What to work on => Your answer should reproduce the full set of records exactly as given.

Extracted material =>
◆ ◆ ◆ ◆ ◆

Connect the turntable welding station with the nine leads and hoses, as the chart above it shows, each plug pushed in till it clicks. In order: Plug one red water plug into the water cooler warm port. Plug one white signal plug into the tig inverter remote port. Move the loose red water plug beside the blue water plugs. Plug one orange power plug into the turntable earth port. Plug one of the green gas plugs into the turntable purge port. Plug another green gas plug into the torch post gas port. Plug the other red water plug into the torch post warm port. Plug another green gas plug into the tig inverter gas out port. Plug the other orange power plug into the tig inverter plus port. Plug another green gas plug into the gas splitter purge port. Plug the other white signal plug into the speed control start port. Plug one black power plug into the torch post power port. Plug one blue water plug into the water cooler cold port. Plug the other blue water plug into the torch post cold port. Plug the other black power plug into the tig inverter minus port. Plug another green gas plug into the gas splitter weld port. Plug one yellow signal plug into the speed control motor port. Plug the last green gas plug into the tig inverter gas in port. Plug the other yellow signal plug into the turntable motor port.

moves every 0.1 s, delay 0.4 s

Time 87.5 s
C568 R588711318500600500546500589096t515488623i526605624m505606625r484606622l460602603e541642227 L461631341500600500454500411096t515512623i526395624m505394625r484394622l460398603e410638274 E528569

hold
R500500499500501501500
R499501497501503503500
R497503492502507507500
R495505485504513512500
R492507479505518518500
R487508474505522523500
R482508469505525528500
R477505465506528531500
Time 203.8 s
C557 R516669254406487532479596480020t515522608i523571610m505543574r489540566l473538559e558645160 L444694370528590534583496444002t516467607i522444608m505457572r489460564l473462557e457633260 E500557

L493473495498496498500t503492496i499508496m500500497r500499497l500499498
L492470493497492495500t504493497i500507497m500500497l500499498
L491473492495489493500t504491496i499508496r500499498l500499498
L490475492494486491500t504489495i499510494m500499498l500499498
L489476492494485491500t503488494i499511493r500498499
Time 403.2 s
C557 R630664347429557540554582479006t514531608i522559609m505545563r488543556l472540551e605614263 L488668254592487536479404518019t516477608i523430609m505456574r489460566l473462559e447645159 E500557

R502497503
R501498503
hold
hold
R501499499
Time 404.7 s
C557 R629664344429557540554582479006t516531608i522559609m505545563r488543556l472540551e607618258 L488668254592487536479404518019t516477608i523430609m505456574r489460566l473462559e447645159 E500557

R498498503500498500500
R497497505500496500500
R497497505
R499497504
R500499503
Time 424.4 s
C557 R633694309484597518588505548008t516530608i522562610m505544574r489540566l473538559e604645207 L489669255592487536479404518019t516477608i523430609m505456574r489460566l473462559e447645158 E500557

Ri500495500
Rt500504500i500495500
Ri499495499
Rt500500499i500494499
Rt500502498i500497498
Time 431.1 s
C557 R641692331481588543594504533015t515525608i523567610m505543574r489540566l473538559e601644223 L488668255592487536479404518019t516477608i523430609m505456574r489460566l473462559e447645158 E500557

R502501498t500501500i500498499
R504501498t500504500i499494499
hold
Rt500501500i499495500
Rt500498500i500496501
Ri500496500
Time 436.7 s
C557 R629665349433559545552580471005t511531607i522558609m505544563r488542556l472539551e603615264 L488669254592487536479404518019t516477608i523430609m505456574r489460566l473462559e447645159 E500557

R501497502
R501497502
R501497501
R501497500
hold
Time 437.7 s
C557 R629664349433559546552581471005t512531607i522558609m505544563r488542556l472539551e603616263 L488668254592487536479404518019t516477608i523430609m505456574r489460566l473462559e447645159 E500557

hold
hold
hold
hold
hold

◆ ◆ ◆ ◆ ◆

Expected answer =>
Connect the turntable welding station with the nine leads and hoses, as the chart above it shows, each plug pushed in till it clicks. In order: Plug one red water plug into the water cooler warm port. Plug one white signal plug into the tig inverter remote port. Move the loose red water plug beside the blue water plugs. Plug one orange power plug into the turntable earth port. Plug one of the green gas plugs into the turntable purge port. Plug another green gas plug into the torch post gas port. Plug the other red water plug into the torch post warm port. Plug another green gas plug into the tig inverter gas out port. Plug the other orange power plug into the tig inverter plus port. Plug another green gas plug into the gas splitter purge port. Plug the other white signal plug into the speed control start port. Plug one black power plug into the torch post power port. Plug one blue water plug into the water cooler cold port. Plug the other blue water plug into the torch post cold port. Plug the other black power plug into the tig inverter minus port. Plug another green gas plug into the gas splitter weld port. Plug one yellow signal plug into the speed control motor port. Plug the last green gas plug into the tig inverter gas in port. Plug the other yellow signal plug into the turntable motor port.

moves every 0.1 s, delay 0.4 s

Time 87.5 s
C568 R588711318500600500546500589096t515488623i526605624m505606625r484606622l460602603e541642227 L461631341500600500454500411096t515512623i526395624m505394625r484394622l460398603e410638274 E528569

hold
R500500499500501501500
R499501497501503503500
R497503492502507507500
R495505485504513512500
R492507479505518518500
R487508474505522523500
R482508469505525528500
R477505465506528531500
Time 203.8 s
C557 R516669254406487532479596480020t515522608i523571610m505543574r489540566l473538559e558645160 L444694370528590534583496444002t516467607i522444608m505457572r489460564l473462557e457633260 E500557

L493473495498496498500t503492496i499508496m500500497r500499497l500499498
L492470493497492495500t504493497i500507497m500500497l500499498
L491473492495489493500t504491496i499508496r500499498l500499498
L490475492494486491500t504489495i499510494m500499498l500499498
L489476492494485491500t503488494i499511493r500498499
Time 403.2 s
C557 R630664347429557540554582479006t514531608i522559609m505545563r488543556l472540551e605614263 L488668254592487536479404518019t516477608i523430609m505456574r489460566l473462559e447645159 E500557

R502497503
R501498503
hold
hold
R501499499
Time 404.7 s
C557 R629664344429557540554582479006t516531608i522559609m505545563r488543556l472540551e607618258 L488668254592487536479404518019t516477608i523430609m505456574r489460566l473462559e447645159 E500557

R498498503500498500500
R497497505500496500500
R497497505
R499497504
R500499503
Time 424.4 s
C557 R633694309484597518588505548008t516530608i522562610m505544574r489540566l473538559e604645207 L489669255592487536479404518019t516477608i523430609m505456574r489460566l473462559e447645158 E500557

Ri500495500
Rt500504500i500495500
Ri499495499
Rt500500499i500494499
Rt500502498i500497498
Time 431.1 s
C557 R641692331481588543594504533015t515525608i523567610m505543574r489540566l473538559e601644223 L488668255592487536479404518019t516477608i523430609m505456574r489460566l473462559e447645158 E500557

R502501498t500501500i500498499
R504501498t500504500i499494499
hold
Rt500501500i499495500
Rt500498500i500496501
Ri500496500
Time 436.7 s
C557 R629665349433559545552580471005t511531607i522558609m505544563r488542556l472539551e603615264 L488669254592487536479404518019t516477608i523430609m505456574r489460566l473462559e447645159 E500557

R501497502
R501497502
R501497501
R501497500
hold
Time 437.7 s
C557 R629664349433559546552581471005t512531607i522558609m505544563r488542556l472539551e603616263 L488668254592487536479404518019t516477608i523430609m505456574r489460566l473462559e447645159 E500557

hold
hold
hold
hold
hold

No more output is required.